CodexBloom - Programming Q&A Platform

GCP Dataflow Pipeline scenarios with 'InvalidTableReference' scenarios When Writing to BigQuery

👀 Views: 0 đŸ’Ŧ Answers: 1 📅 Created: 2025-08-20
gcp dataflow bigquery apache-beam Python

I can't seem to get I'm working through a tutorial and I'm stuck trying to I'm having trouble with I'm working with an scenario with my Apache Beam Dataflow pipeline while trying to write data to BigQuery..... Despite having the correct configuration, I keep getting an 'InvalidTableReference' behavior. My BigQuery dataset and table are both correctly set up, and I confirmed that my service account has the necessary permissions.
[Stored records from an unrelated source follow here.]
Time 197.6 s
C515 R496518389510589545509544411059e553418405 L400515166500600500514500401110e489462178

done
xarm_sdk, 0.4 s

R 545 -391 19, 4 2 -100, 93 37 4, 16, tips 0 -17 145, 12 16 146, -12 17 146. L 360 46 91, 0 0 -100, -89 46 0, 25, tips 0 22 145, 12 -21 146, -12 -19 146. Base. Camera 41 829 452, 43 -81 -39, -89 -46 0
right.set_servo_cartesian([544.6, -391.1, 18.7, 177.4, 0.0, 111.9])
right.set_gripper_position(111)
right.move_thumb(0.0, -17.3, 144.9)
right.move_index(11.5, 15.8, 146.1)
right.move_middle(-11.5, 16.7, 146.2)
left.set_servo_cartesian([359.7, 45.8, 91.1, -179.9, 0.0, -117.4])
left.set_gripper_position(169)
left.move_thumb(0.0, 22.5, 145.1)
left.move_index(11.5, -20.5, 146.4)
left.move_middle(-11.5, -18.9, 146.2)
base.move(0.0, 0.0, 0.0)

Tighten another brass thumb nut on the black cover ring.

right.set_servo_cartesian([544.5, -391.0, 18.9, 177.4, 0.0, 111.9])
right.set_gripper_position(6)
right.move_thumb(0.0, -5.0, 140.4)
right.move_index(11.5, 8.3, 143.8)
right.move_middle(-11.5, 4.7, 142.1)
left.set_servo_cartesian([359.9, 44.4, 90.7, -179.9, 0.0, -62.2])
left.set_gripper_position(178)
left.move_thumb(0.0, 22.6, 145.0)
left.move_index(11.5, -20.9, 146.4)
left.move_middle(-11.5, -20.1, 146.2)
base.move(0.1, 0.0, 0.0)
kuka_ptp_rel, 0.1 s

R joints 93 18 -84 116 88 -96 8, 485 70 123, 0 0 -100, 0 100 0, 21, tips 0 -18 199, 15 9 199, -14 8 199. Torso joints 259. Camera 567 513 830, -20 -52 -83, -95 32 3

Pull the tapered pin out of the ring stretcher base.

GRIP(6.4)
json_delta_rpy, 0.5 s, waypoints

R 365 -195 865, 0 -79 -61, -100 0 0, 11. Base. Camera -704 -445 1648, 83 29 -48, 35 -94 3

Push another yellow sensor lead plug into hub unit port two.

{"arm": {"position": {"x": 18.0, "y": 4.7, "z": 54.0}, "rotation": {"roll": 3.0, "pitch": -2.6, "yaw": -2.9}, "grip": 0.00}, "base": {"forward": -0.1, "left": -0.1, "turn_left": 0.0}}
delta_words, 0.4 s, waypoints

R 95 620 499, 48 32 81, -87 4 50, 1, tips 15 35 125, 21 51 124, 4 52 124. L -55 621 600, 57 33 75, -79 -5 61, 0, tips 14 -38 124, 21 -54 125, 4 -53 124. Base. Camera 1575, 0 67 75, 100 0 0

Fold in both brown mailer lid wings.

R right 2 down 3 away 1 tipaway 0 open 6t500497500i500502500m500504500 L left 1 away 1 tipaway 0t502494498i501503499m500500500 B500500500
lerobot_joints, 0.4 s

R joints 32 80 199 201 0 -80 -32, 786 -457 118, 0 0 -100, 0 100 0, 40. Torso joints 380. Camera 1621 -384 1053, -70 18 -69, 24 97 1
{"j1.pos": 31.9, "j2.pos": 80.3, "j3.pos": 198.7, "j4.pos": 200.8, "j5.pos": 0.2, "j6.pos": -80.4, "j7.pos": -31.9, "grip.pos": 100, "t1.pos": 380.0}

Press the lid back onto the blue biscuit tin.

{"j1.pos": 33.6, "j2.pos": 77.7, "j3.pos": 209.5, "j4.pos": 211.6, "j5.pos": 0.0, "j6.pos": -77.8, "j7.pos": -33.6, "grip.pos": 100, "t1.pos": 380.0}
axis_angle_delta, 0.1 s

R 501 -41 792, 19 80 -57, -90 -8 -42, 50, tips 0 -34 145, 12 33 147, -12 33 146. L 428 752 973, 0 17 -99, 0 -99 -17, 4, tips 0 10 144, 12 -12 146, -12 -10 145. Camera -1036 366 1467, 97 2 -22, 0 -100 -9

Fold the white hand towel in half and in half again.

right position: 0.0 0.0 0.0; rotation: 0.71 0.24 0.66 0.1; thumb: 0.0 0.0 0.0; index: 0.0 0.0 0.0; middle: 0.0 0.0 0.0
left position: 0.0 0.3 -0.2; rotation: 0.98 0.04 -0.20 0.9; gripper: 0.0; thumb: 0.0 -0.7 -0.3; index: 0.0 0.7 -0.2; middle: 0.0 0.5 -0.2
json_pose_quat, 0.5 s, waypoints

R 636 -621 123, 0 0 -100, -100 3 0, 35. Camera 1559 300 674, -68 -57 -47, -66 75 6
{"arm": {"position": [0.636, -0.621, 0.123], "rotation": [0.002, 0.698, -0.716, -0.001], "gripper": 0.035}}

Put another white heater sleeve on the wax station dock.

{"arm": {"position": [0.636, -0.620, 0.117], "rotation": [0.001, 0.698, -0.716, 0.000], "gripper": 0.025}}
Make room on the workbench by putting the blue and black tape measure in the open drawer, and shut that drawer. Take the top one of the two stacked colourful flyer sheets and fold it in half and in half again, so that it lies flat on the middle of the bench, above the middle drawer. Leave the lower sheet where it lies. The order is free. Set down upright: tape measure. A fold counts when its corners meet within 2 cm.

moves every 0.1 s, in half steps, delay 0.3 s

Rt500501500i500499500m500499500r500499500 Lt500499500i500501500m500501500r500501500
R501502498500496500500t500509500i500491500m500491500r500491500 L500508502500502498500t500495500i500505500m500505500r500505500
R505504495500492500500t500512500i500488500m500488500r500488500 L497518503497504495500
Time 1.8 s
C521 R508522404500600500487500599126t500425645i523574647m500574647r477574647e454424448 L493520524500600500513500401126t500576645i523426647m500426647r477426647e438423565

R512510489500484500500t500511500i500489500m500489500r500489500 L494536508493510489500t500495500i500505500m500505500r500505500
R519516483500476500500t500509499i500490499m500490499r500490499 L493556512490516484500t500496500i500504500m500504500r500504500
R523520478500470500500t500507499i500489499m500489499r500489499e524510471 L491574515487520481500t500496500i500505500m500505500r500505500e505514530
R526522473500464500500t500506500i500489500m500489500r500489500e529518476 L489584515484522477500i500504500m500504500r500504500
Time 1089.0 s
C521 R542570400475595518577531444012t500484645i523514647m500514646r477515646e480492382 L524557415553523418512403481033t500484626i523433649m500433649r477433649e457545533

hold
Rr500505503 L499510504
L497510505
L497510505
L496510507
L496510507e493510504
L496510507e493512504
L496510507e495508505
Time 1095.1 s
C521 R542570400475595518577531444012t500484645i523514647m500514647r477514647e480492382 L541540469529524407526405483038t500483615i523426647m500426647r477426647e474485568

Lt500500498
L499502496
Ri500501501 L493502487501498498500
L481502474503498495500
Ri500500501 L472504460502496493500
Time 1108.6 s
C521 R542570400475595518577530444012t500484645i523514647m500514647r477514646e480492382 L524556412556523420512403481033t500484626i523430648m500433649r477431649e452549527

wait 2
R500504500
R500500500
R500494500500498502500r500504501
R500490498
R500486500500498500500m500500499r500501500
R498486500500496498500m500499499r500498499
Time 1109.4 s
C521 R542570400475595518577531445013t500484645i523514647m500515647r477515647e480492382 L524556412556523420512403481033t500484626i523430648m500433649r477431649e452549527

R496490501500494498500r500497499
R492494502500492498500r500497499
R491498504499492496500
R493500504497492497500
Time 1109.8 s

Here's the relevant code snippet for writing to BigQuery: ```python from apache_beam.io import WriteToBigQuery from apache_beam import Pipeline project_id = 'my-gcp-project' dataset_id = 'my_dataset' table_id = 'my_table' def run(): with Pipeline(options=PipelineOptions()) as p: (p | 'ReadFromSource' >> beam.io.ReadFromText('gs://my-bucket/source-data.txt') | 'TransformData' >> beam.Map(lambda x: {'field1': x.split(',')[0], 'field2': int(x.split(',')[1])}) | 'WriteToBigQuery' >> WriteToBigQuery( table='{}:{}.{})'.format(project_id, dataset_id, table_id), write_disposition=beam.io.BigQueryDisposition.WRITE_APPEND )) if __name__ == '__main__': run() ``` The behavior message I'm receiving is: ``` ValueError: Invalid table reference 'my-gcp-project:my_dataset.my_table': Table 'my-gcp-project:my_dataset.my_table' not found. ``` I've double-checked the dataset and table names, and they exist in the BigQuery interface. I'm using the following versions of libraries: - Apache Beam: 2.34.0 - Google Cloud BigQuery client: 2.34.0 I also verified that the service account used by Dataflow has roles `BigQuery Data Editor` and `BigQuery User`. Is there something I might be missing regarding the table reference or permissions that could lead to this scenario? I'm working with Python in a Docker container on Windows 11. Thanks for taking the time to read this! This issue appeared after updating to Python 3.9. I'm working with Python in a Docker container on Debian. I'd really appreciate any guidance on this.